Panie Darul, kłamiesz w żywe oczy.Nie masz żadnej wiarygodnej kontroli autoryzowanego serwisu.Przegląd zrobiony przez znajomego na „słuch” jest g…o warty.Dopiero przegląd zrobiony na zlecenie spółdzielni pokazał ile wart jest twój junkers.Nowoczesny przyrząd z wydrukiem pokazał 12 – krotne przekroczenie normy przy wylocie z junkersa.Było to przy uchylonym oknie i właściwym ciągiem kominowym.Wszystkie te dane masz na wydruku i nie masz na to żądnych argumentów. Kłamstwo ma krótkie nogi.
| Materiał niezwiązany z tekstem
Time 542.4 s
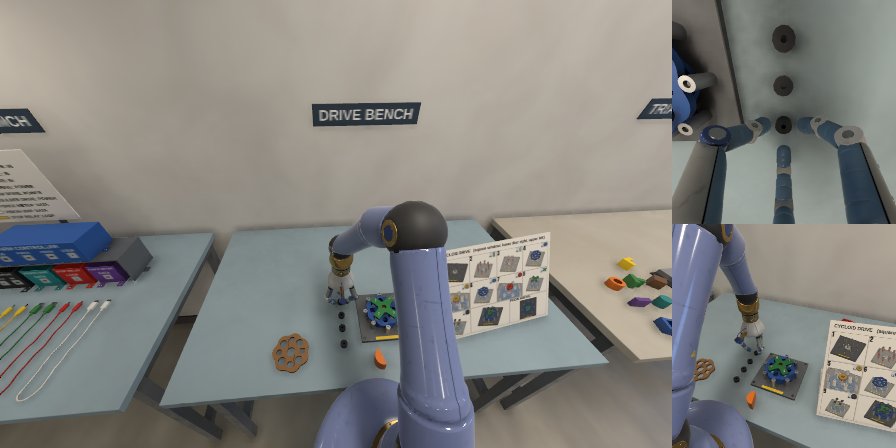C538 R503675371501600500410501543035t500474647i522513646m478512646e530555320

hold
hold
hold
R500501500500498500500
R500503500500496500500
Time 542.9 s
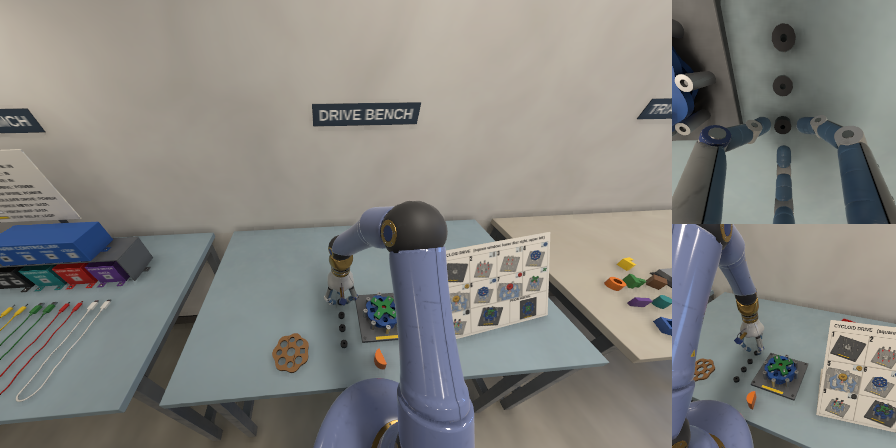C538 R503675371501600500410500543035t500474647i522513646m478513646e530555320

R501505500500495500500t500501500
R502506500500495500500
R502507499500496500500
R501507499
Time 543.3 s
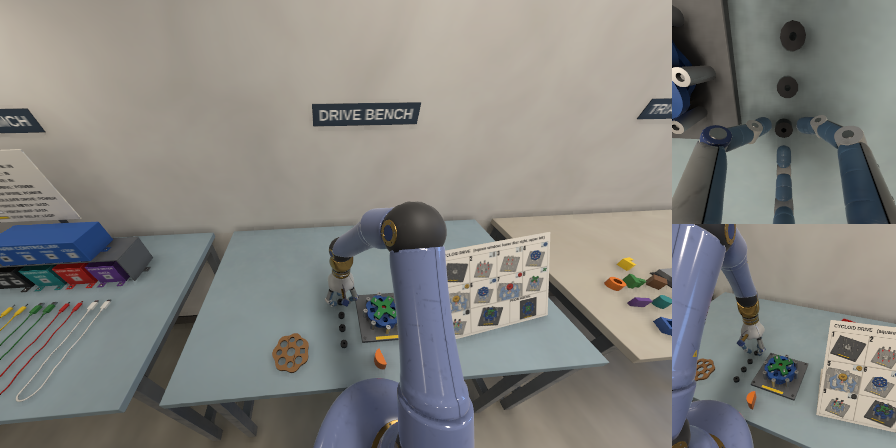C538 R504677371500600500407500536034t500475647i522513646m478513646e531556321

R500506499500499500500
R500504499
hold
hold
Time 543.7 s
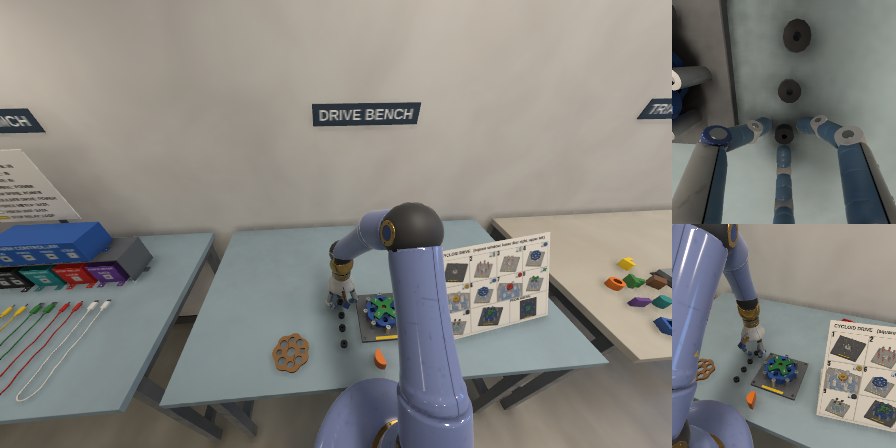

Jak widać Gniezno ma problem z urzędnikami którzy tylko biorą kilkadziesiąt tysięcy z naszych pieniędzy nic nie robiąc.Może dlatego że miastem rządzi partia,towrzysz w spółdzielni towarzysz prezydent towarzysz przewodniczący RP no i towarzysz pchający się do eurokoryta. Ja myślałem że w kraju zaszły zmiany jest demokracja i obalono komune. Niestety los zapomniał o Gnieznie i w takim syfie nam przyszło żyć. Dowód inwestycje są wszędzie tera VW we wrześni a tu bieda. PZPR ciągle tu jest
Towarzyszu kujawa junkers na który chce się zwalić problem w tym roku 2 razy przeszedł kontrole osób upoważnionych to tego łącznie z serwisem autoryzowanym.Stan techniczny idealny ale z powodu braku wentylacji nie dostaje tyle powietrza ile potrzebuje. Takie stwierdzenia przypominają mi szkołe moskiewską.Tzw okap w kuchni jest urządzeniem z filtrami które nie jest podłączone do kominów ale towarzysz wie lepiej.Na szczęście inspektorzy z GIMB rozpoczęli kontrolę waszych układów z dombkiem i sami wyciągną wnioski z bałaganu na spółdzielni
Putin przy Prezesie to uczeń przy mistrzu. Czy Prezes już wytrzeźwiał?